Invasion ranges, once a bit of research has been done, seem to allow you to Island hop to almost anywhere. It would be good if you could, eventually, island hop everywhere. E.g. a point in the Western Aleutians so could reach Kamchatka.

Panama and Suez do seem to be the only strategic points. It would be nice for Gibralter, Djibouti, and the like to be able to act at restricted points where you could contest any enemy moving through there.

Also nice would be to set a sea area on a scale from defensive to offensive.
Lucky Nov 8, 2023 @ 10:03am 
"Instead, whatever nation you are playing, you will do always the same: build the biggest more powerful ship afloat: that’s how you win wars in RTW"

Austro-Hungary builds some Yamato knock-off. It gets sunk by the swarms of italian land based aircrafts. End of story.
Originally posted by Lucky:
"Instead, whatever nation you are playing, you will do always the same: build the biggest more powerful ship afloat: that’s how you win wars in RTW"

Austro-Hungary builds some Yamato knock-off. It gets sunk by the swarms of italian land based aircrafts. End of story.
Game goes from rule the waves to rule the skies.
TheOtherPoster Nov 9, 2023 @ 4:23am 
"Austro-Hungary builds some Yamato knock-off. It gets sunk by the swarms of italian land based aircrafts. End of story."

Thrilling battle! And with land base aircraft as in your example we do not need even to bother arranging the air strike ourselves: AI does everything for us. So your scenario plays like this: AI sets up a shore bombardment scenario, then sends the “swarms of Italian land based aircraft” and our battleship gets sunk. End of story indeed. Humans are not needed anymore. Great playing experience. Yes, thrilling (for the AI).


Anyway, as I said, there are many wonderful features in RTW3, also regarding strategy: starting with designing and building our fleet. Or when at war, we have to decide if we want to use our subs to attack enemy warships or their merchant navy. Or as you said, it’s not the same playing Britain than playing Italy. All these and many others are great. Youtuber Dickie is great at highlighting them in his wonderful videos.

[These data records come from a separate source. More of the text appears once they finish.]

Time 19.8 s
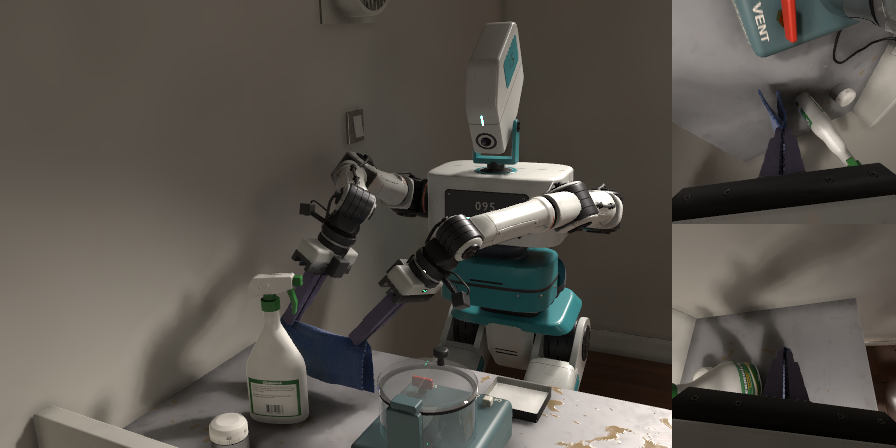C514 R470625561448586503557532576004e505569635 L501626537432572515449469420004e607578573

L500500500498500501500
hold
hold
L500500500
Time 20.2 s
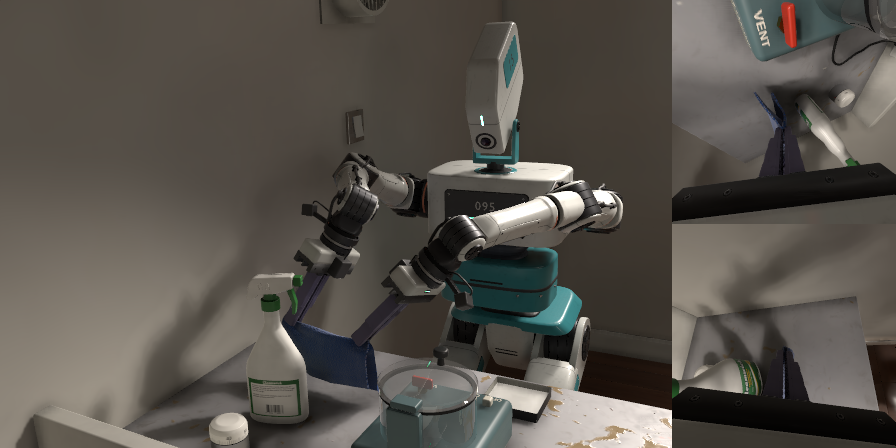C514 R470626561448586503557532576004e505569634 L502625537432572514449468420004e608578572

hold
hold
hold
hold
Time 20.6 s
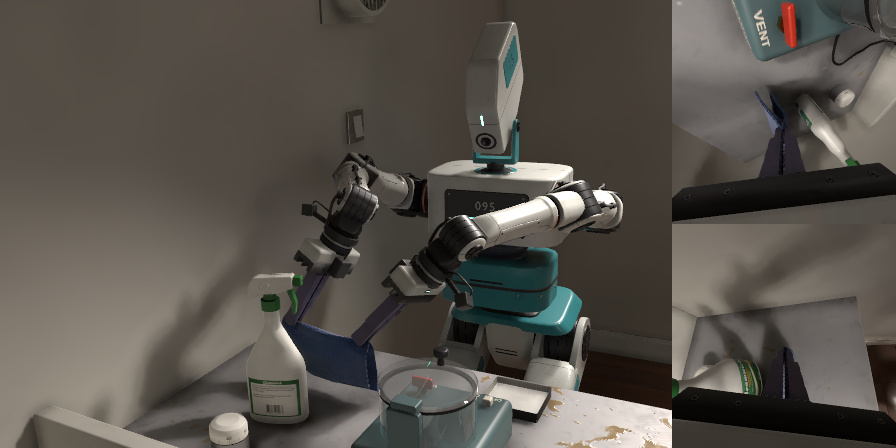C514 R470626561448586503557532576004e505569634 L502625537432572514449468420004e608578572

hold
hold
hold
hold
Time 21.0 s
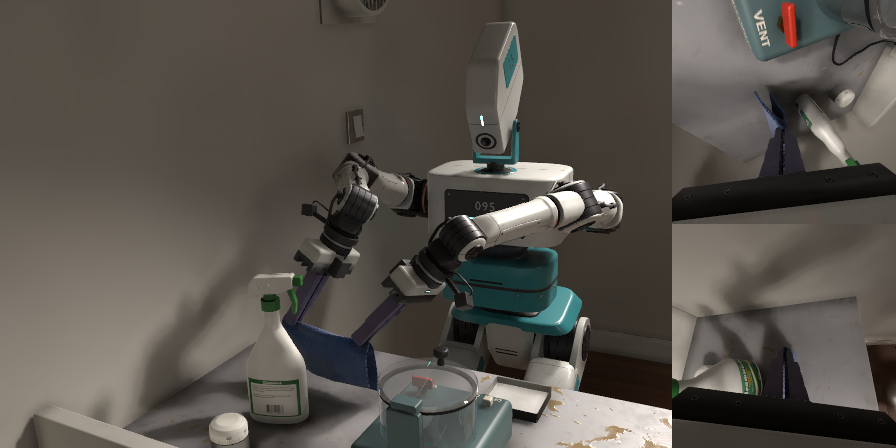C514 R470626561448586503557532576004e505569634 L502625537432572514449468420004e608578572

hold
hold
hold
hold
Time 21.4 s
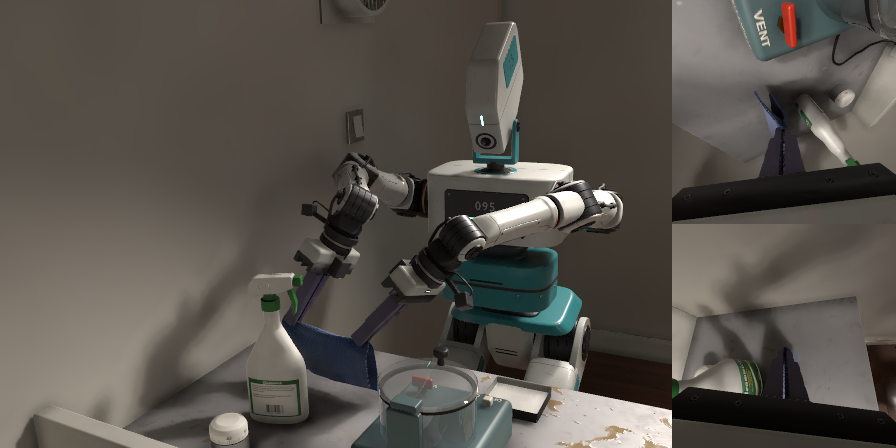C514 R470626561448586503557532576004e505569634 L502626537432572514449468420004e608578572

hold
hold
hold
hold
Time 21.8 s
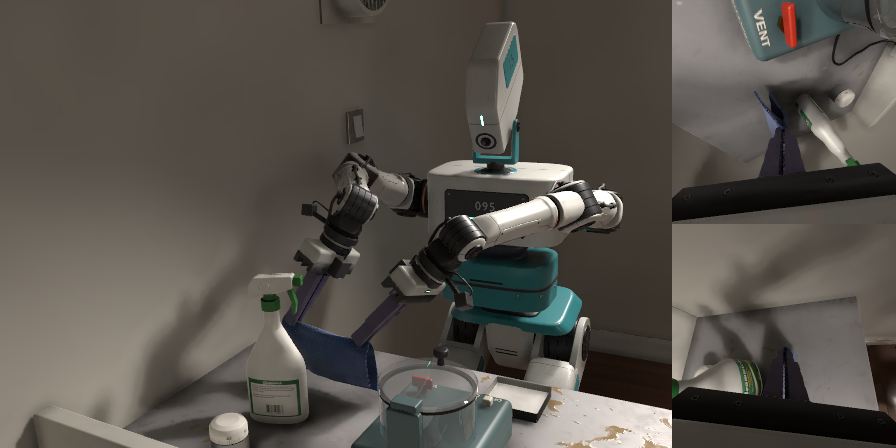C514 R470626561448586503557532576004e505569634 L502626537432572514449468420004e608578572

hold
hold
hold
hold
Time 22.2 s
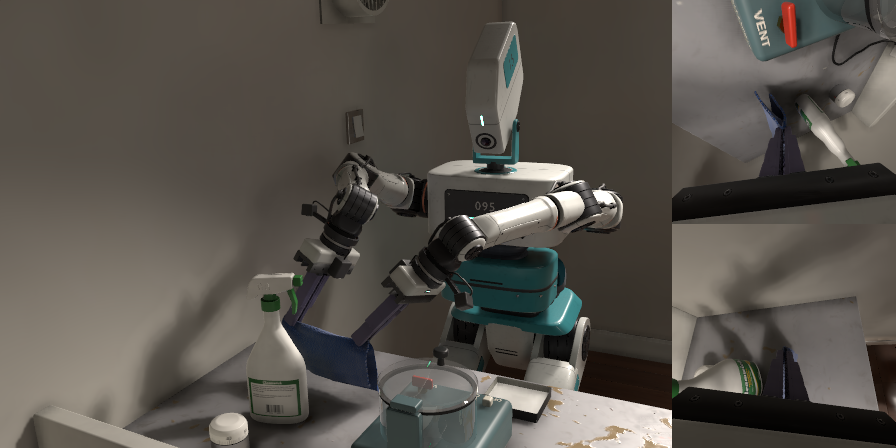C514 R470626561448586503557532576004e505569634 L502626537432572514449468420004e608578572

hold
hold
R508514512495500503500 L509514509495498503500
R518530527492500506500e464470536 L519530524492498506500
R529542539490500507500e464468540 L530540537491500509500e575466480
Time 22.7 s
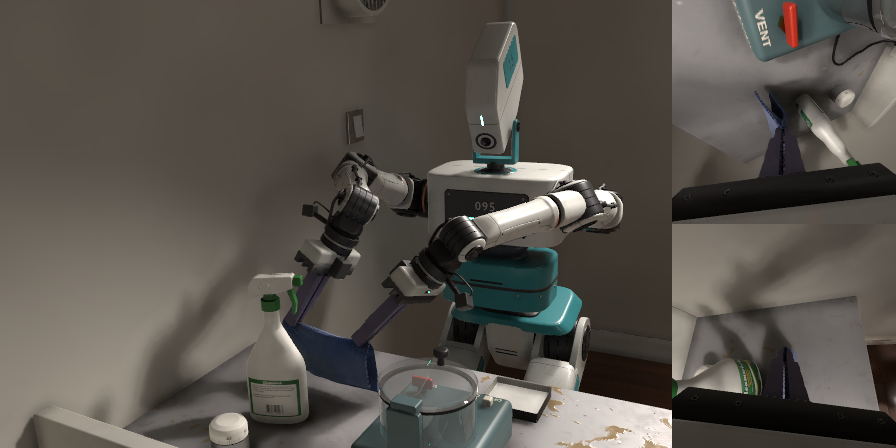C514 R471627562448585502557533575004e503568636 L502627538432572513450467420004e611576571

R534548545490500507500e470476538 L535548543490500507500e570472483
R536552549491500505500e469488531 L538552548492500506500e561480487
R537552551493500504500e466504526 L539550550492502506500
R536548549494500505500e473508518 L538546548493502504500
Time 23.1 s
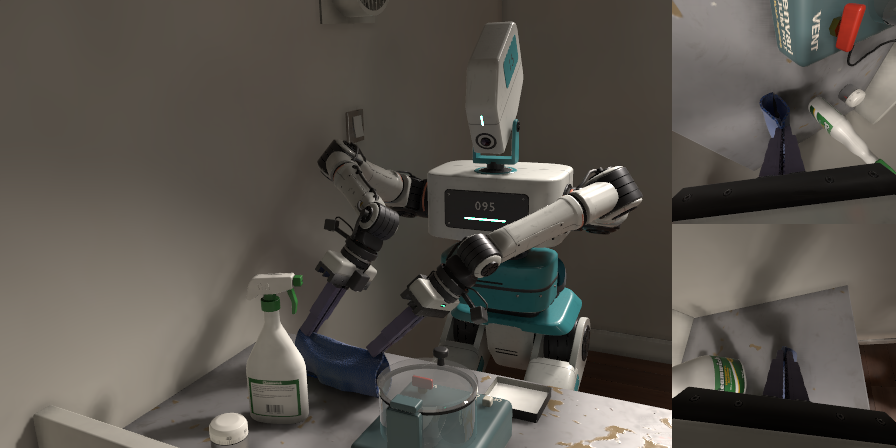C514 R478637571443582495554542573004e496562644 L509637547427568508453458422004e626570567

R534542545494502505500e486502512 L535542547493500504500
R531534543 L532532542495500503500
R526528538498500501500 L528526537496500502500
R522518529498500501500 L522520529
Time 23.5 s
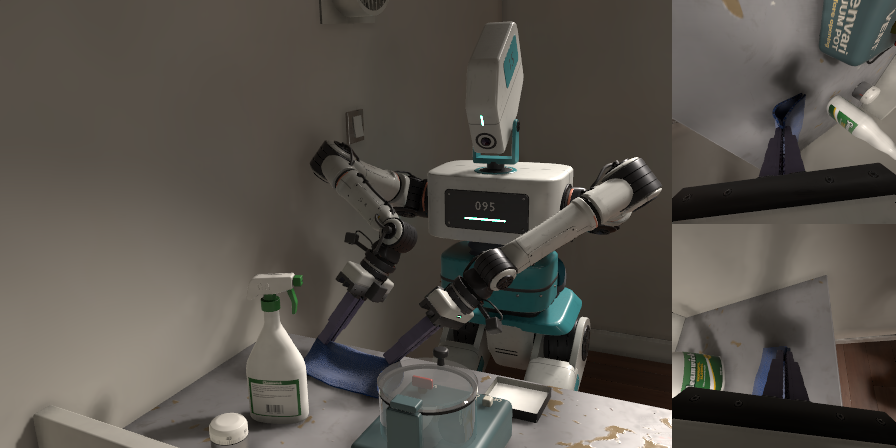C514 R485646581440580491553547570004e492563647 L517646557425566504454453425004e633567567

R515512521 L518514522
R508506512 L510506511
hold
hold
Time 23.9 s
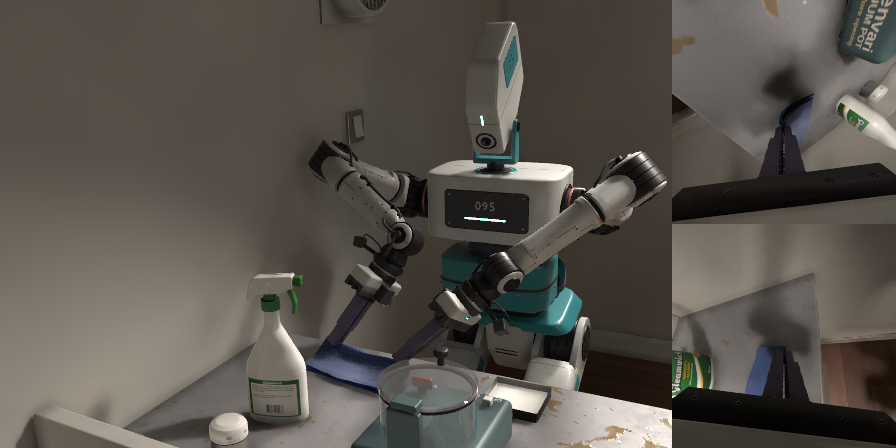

But in the end the same stumbling block remains: the developers do not allow the players to set up any combat mission. So it’s impossible to design a strategy if we cannot set up any mission to carry it out (like to attack some enemy port to try draw enemy forces in, or to invade some island to get closer to the enemy homeland, etc.) Yes, apparently we are on charge of the navy but we cannot decide any naval mission ourselves! Also, we need to be able to attack/invade further away than it's possible now (so to make possible things like attacking Gibraltar or invading Midway). That’s why I talked about LR and ER ships in my previous post.

As the game stands now, the AI creates all combat actions. When we attack convoys or bombard a town it may look as if we have a strategy but there’s none. These combat actions don’t have a purpose beyond sinking enemy ships. They don’t fit as part of a war plan like, for example, to catch the enemy fleet or to wore the enemy out or to divide the enemy or expel it from some area or whatever. Because it’s not us but the AI who creates these combats, so they do not have any real strategic purpose: they are there only to sink enemy ships and get VPs. And that’s all. It’s like reducing the naval war in the Pacific to a series of random battles to sink more enemy ships. No island hopping, no fleet in being, no offensive to the south to get oil, no Japanese defensive island line… Yes, great strategic depth there.

So many things are simplified in wars, that what really counts is just sinking ships. Wars become mainly shooting competitions. And this oversimplification of wars affects our building strategy too: for example, the USN always wanted long range battleships to cross the Pacific. In the game LR and ER battleships do not make any sense: they are much more expensive but will not get anywhere further or faster than a medium range 12 knot KE does.

So as a whole, this is, in my opinion, a very poor set up that makes wars a very passive, sedated affair where, in practical terms, we are just reduced to fight meaningless battles until we get enough VPs. But it shouldn’t be like this, with some effort from the developers, RTW could become the best strategy game ever. Because the rest of the game is superb, it’s incredibly good.
Lucky Nov 9, 2023 @ 5:56am 
That wasn't my example. I just saw a guy on youtube who did exactly that. Including the results. I, myself, is a ruthless adept of torpedo-ramming tactics and prefer to have decent advantage in light forces while limiting battleships to their bare minimum needed to do their job.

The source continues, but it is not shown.